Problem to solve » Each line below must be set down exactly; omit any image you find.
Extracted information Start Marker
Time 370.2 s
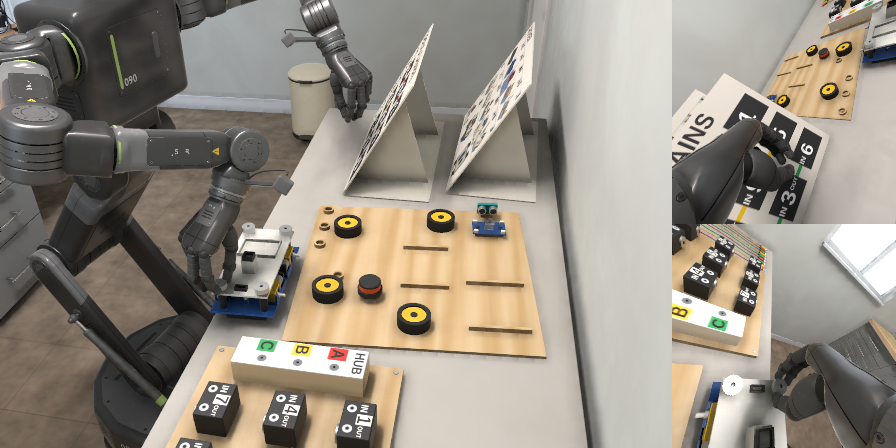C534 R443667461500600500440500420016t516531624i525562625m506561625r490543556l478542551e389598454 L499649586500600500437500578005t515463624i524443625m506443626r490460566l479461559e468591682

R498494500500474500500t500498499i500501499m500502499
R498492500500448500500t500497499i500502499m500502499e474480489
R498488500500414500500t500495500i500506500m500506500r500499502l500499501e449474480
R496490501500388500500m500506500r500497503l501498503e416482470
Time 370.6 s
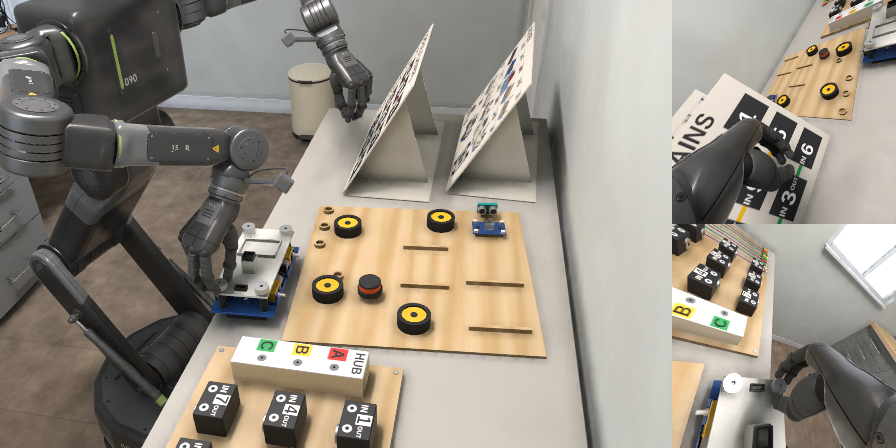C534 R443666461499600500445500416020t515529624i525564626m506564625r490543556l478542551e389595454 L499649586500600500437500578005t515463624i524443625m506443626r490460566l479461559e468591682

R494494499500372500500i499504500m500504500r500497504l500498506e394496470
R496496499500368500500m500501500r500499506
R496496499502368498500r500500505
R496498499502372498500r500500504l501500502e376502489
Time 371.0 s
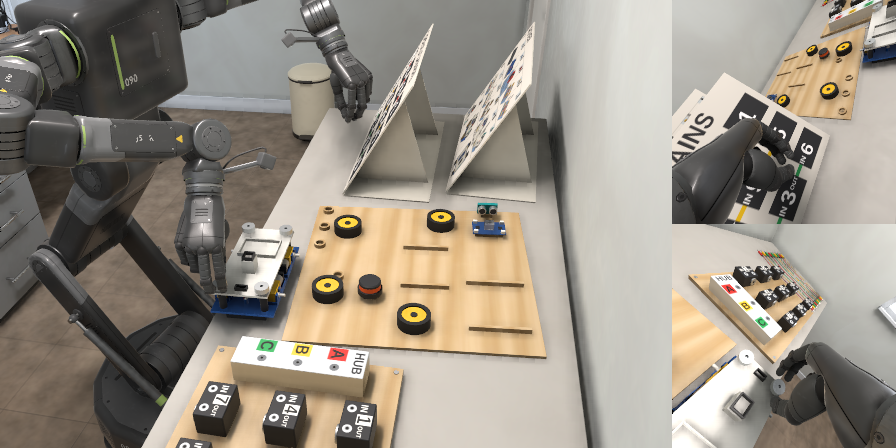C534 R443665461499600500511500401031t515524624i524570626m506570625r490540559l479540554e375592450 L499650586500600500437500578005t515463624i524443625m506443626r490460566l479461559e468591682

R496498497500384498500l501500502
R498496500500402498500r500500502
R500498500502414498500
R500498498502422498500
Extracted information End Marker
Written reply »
Time 370.2 s
C534 R443667461500600500440500420016t516531624i525562625m506561625r490543556l478542551e389598454 L499649586500600500437500578005t515463624i524443625m506443626r490460566l479461559e468591682

R498494500500474500500t500498499i500501499m500502499
R498492500500448500500t500497499i500502499m500502499e474480489
R498488500500414500500t500495500i500506500m500506500r500499502l500499501e449474480
R496490501500388500500m500506500r500497503l501498503e416482470
Time 370.6 s
C534 R443666461499600500445500416020t515529624i525564626m506564625r490543556l478542551e389595454 L499649586500600500437500578005t515463624i524443625m506443626r490460566l479461559e468591682

R494494499500372500500i499504500m500504500r500497504l500498506e394496470
R496496499500368500500m500501500r500499506
R496496499502368498500r500500505
R496498499502372498500r500500504l501500502e376502489
Time 371.0 s
C534 R443665461499600500511500401031t515524624i524570626m506570625r490540559l479540554e375592450 L499650586500600500437500578005t515463624i524443625m506443626r490460566l479461559e468591682

R496498497500384498500l501500502
R498496500500402498500r500500502
R500498500502414498500
R500498498502422498500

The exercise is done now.